I assumed you were talking the harvested portion of the plant-the seed, the kernel.
Stalk, roots, cob aren’t part of the equation when the corn is harvested for human consumption either.
This isn’t corn country so I’ll go with your 3%. My apologies.

For my Permolex plant they are using feed wheat. Some high yielding dwarf variety, let’s say 60 bushels to the acre. 36# to the bushel gives us 2160# of grain to the acre. Not a lot of straw with this stuff but let’s be generous and say you get a couple of big John Deere round bales to the acre at 1200#/bale. 2400# acre straw vs 2160# grain.
47% using my rough figures. Chaff and roots aren’t part of the equation.

The original point I was trying to make with the Permolex example is that there is a process which is using a large percentage of the harvested portion of the plant not just for ethanol production but flour and gluten. A portion of the crop is staying in the human feed chain.

Whether or not their process is energy losing I’m not qualified to say. The arguments I hear for ethanol are its cleaner fuel and reduces reliance on imported oil. Someone has decided that using domestic natural gas is a good use of the energy with these goals in mind.
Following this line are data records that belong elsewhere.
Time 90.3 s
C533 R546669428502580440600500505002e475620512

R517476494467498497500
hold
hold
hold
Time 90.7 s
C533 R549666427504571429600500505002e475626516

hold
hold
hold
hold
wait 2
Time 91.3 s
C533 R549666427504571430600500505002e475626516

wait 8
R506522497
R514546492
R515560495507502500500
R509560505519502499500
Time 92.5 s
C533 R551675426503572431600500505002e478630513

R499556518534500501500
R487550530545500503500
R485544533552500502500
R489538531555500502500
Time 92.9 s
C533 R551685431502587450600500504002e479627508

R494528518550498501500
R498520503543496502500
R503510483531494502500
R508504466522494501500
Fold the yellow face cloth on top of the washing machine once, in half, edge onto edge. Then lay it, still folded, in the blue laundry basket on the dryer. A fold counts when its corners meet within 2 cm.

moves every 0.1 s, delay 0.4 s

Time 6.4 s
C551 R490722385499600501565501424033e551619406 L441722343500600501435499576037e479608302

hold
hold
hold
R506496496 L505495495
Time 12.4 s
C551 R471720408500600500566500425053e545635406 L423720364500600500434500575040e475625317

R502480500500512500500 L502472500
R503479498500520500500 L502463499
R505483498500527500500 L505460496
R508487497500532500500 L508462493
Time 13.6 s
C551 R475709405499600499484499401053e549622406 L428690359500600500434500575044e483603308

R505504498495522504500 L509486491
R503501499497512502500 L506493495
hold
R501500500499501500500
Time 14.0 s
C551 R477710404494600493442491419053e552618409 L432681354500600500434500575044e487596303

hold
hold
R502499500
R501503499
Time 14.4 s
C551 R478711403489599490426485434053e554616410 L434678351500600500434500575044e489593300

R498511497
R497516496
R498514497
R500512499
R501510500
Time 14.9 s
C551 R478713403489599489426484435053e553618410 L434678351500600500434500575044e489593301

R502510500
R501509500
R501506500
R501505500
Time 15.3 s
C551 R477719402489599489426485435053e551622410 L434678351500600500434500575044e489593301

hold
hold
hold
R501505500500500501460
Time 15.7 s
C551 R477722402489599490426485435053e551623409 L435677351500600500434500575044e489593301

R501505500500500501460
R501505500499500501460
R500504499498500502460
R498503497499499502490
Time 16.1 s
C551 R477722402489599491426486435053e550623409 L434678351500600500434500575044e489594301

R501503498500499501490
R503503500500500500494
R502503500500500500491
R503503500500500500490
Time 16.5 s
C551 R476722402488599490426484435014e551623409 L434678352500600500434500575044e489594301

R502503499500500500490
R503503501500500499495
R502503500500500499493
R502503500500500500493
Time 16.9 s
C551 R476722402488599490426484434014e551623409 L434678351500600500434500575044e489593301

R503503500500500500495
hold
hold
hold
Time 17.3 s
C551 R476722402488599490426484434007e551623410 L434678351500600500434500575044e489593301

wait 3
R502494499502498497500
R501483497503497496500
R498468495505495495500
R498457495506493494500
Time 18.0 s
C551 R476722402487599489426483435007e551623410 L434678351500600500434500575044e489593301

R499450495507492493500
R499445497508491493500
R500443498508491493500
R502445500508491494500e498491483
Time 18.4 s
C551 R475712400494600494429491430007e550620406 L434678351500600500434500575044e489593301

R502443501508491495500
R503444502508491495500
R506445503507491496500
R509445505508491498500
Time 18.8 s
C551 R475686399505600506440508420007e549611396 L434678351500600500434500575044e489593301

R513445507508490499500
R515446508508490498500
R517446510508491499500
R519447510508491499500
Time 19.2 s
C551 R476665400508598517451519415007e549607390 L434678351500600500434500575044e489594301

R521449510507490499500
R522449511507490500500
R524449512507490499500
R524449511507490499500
I still think the best part of the deal is that producers are getting a better price for their product. You don’t, fair enough. Most years in Alberta there is a glut of feed wheat. Historically a small percentage goes #1 in this part of the province. That producers now have another option to market a lower quality crop or in fact grow a variety targeted to a new audience is a good thing from their perspective.

It is here and happening, part of the landscape now.
It is not all bad and it is not all good.

I think you are correct re spoiled grain. It is insignificant nowadays.

The recent discussion in the Boom Boom Room doesn’t make the ethics of Brazilian ethanol particularly appealing to me. Similar to your feelings about Canadian ethanol production I gather.

I have placed a few small bets on LEC for a cellulosic play.